- Mount Victoria Location within Tasmania

Highest point
- Elevation: 1,213 m (3,980 ft)AHD
- Prominence: 433 m (1,421 ft)
- Parent peak: Legges Tor
- Isolation: 9.96 km (6.19 mi)
- Listing: List of highest mountains of Tasmania
- Coordinates: 41°19′48″S 147°49′48″E﻿ / ﻿41.33000°S 147.83000°E

Geography
- Location: Tasmania, Australia
- Parent range: Ben Lomond

Geology
- Rock age: Jurassic
- Mountain type: Dolerite

= Mount Victoria (Tasmania) =

Mountain in Tasmania, Australia

Mount Victoria is a mountain in the Mount Victoria Forest Reserve in north-east Tasmania, Australia, and also forms part of the Ben Lomond bioregion and the Ben Lomond National Park. The peak has an elevation of 1213 m above sea level and is the 58th highest mountain in Tasmania.
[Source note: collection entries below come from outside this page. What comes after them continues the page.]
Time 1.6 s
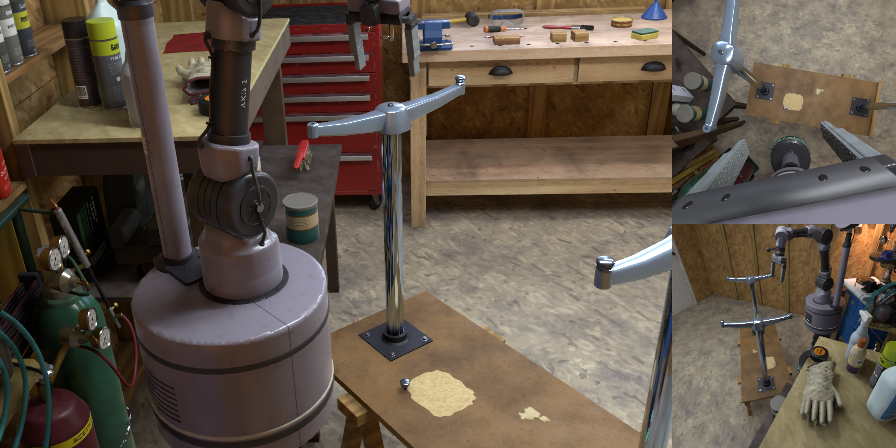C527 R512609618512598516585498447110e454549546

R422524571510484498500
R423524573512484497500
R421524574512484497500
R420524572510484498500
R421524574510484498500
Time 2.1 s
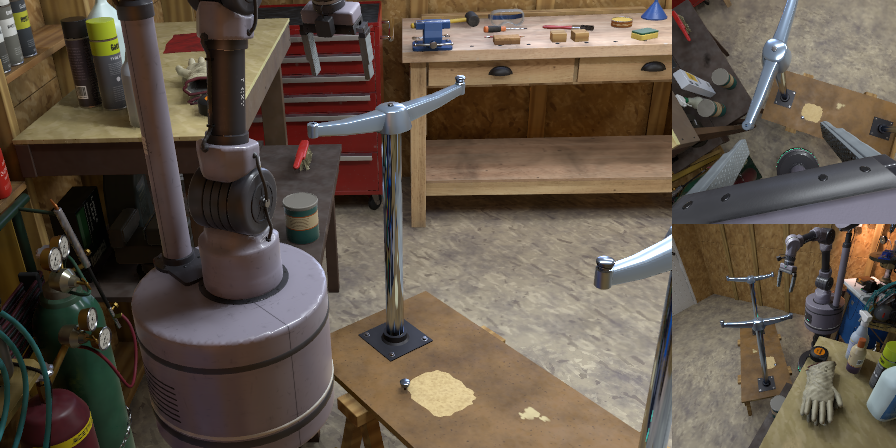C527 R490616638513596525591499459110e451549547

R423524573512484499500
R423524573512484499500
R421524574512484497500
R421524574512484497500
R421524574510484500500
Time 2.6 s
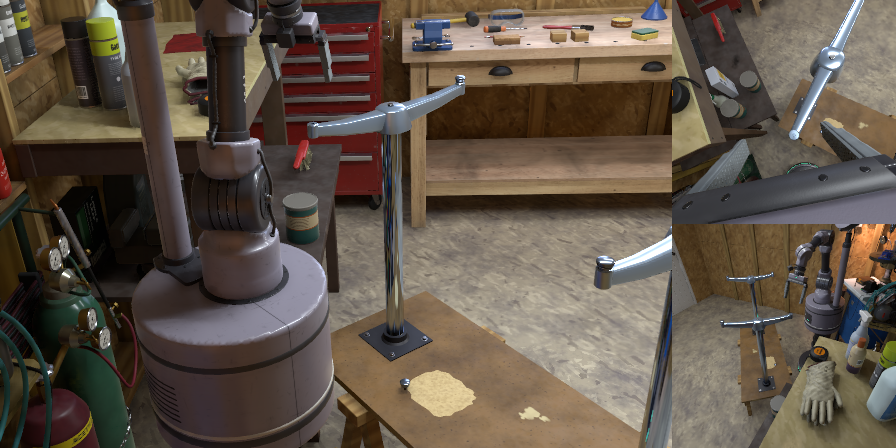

It is a prominent feature of the reserve, and is a popular venue with bushwalkers.

Mount Victoria Forest Reserve has a picnic area, barbeque facilities and toilets. Ralphs Falls can be accessed from the Reserve. Ralphs Falls is one of Tasmania's highest waterfalls and Tasmania's highest single drop waterfall. It has a drop of 90 m over a sheer cliff face.